Group for Research in Decision Analysis

# Bus schedule optimization

### Operations research (OR) and transportation

In the field of transportation and logistics, route/schedule planning is critical to guarantee a service’s reliability while keeping operating costs down. Whether it’s to transport goods, send mail, provide public transit or maintain roads, companies must determine the best route for dozens or hundreds of vehicles (trucks, cars, buses, trains, planes, etc.). Operations research contributes tools to help decision-makers plan these routes at the lowest cost, while taking into account the company’s operational constraints.

### OR and public transit

Bus companies, for instance, must solve problems like these: What schedule should each bus line follow? How many vehicles are needed so that all trips are covered? Which driver should do what trip? To answer such questions, the company must follow a number of rules, such as maintaining a regular frequency of trips on a given line, giving drivers regular breaks and minimizing the number of “empty” trips. These conditions make the problem highly complex, especially when thousands of bus trips per day are involved.

### Challenges in OR

Operations research has made it possible to develop efficient algorithms that are now being used by transportation companies the world over.

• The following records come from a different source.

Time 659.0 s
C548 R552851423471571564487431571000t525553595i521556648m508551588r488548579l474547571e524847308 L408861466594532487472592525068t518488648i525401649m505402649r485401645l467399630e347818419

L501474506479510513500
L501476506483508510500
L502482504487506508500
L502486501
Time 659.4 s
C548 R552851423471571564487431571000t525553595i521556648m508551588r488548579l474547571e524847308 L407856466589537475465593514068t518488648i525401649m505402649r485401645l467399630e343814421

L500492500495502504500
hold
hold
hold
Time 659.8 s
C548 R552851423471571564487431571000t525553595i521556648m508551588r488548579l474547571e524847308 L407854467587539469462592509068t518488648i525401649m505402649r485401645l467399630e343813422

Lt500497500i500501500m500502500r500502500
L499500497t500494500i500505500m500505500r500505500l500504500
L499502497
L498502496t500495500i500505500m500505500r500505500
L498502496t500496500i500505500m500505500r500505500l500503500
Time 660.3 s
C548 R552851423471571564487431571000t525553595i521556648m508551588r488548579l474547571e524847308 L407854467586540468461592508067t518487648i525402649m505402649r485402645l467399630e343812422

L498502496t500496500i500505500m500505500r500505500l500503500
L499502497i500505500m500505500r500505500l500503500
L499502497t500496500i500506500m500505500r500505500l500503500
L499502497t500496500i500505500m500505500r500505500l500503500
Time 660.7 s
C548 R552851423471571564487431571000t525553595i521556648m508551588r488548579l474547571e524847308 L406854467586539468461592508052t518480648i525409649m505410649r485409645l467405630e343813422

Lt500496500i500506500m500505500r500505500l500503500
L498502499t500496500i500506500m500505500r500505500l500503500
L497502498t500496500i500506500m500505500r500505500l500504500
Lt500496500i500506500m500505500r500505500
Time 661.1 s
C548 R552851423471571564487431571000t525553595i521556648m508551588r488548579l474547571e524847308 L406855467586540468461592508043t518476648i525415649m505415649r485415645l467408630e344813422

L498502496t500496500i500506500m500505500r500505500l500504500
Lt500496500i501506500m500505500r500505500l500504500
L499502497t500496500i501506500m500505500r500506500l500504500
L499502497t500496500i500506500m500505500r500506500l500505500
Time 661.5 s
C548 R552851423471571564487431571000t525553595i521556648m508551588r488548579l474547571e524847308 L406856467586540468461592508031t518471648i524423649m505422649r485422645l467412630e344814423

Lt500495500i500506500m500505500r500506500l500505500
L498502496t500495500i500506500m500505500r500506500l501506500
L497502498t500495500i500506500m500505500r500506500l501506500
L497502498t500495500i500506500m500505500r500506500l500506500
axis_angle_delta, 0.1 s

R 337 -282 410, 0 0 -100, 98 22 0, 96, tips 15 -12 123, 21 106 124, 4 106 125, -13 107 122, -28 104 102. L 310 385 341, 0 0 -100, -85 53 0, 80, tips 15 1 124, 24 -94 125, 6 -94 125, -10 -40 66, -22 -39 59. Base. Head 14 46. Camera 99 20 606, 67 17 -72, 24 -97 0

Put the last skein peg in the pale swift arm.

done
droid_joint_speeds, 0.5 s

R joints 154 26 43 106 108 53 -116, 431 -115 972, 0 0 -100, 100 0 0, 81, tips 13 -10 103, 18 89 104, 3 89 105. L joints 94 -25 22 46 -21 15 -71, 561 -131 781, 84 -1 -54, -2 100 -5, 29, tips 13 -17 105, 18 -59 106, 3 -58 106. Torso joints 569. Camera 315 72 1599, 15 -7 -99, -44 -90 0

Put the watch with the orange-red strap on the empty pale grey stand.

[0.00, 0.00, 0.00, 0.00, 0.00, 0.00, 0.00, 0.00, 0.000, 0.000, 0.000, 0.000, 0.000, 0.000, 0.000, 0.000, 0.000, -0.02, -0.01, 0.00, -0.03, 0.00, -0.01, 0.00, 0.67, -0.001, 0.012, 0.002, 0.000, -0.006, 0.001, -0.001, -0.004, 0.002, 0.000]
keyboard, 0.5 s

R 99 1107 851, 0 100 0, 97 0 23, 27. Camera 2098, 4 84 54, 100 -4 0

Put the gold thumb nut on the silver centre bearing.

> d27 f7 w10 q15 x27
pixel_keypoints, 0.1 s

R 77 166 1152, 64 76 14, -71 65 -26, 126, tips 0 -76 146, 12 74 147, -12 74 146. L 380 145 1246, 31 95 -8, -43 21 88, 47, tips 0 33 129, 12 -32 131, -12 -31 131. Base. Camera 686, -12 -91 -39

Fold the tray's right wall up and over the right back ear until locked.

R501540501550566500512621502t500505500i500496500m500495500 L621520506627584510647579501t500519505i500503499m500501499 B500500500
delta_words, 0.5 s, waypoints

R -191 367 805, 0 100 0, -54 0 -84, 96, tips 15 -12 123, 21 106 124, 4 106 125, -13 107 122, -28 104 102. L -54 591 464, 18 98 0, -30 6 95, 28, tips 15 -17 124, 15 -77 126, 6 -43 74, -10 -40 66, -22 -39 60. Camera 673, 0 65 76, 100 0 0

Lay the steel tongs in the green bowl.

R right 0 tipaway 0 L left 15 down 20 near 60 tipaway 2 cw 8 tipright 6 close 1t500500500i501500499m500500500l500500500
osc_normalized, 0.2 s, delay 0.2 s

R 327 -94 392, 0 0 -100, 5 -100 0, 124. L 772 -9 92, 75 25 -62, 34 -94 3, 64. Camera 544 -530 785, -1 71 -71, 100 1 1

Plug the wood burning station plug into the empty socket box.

But many areas for improvement are currently being explored:

• Better tailoring of trips to meet users’ needs: For instance by collecting data to understand more precisely what the desired trips are
• Improving schedule reliability: By better taking into account the variability of travel times
• Improving network flexibility: By quickly re-optimizing a solution when an incident occurs (mechanical failure, unusual traffic slow-down, etc.)
• Decreasing costs: For instance by incorporating trip timetabling and bus scheduling into a single problem

### Some technical details

Planning bus schedules can be modeled with a connection graph: A node represents a trip that’s required. We add an arc between Nodes 1 and 2 if a vehicle can execute Trip 1 followed immediately by Trip 2. Thus, a path in this graph gives a feasible sequence of trips for a given vehicle. We must then choose, among all these possible paths, an option that minimizes costs and covers all the requested trips. To do this, we use integer programming and, more specifically, a column generation algorithm.